A block of mass 11.2 kg slides from rest down a frictionless 24.0° incline and is stopped by a strong spring with a spring constant 31.3 kN/m (note the unit). The block slides 8.90 m from the point of release to the point where it comes to rest against the spring. When the block comes to rest momentarily, how far has the spring been compressed? Answer in units of cm and use 9.8 m/s2 for g.

I can't really figure out how to start to try to solve this problem. Help please?

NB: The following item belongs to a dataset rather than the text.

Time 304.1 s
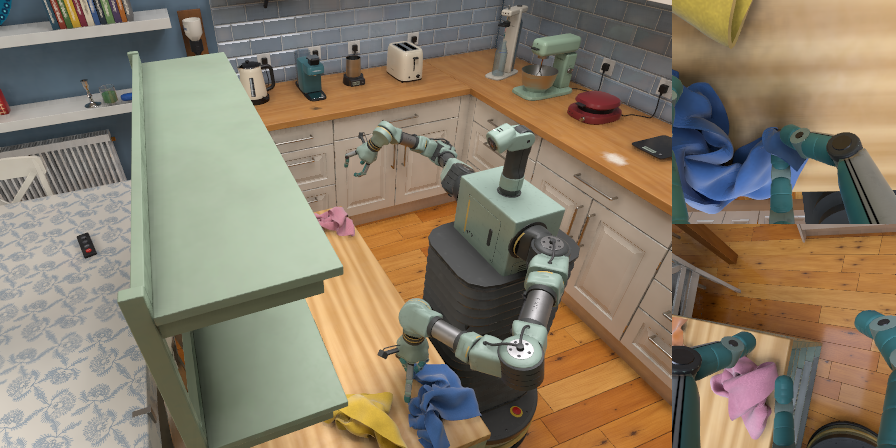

Fb = m*g = 11.2kg * 9.8N/kg = 109.8 N. =

Force of block.

Fp = 109.8*sin24 = 44.64 N. = Force parallel to the incline.

d = (1m/31,300N) * Fp
d = (1m/31,300N) * 44.64N = 0.0014262 m.
= 0.143 cm.

To solve this problem, we can use the principles of conservation of energy. The potential energy gained by the block as it slides down the incline will be equal to the potential energy stored in the compressed spring.

Let's start by finding the potential energy gained by the block as it slides down the incline:

1. Calculate the height of the incline:
To calculate the height, we can use the formula:
height = (length of incline) * sin(angle)
height = 8.90 m * sin(24.0°)

2. Calculate the potential energy gained by the block:
The potential energy gained is given by the formula:
potential energy = mass * gravity * height
potential energy = 11.2 kg * 9.8 m/s² * (height calculated in step 1)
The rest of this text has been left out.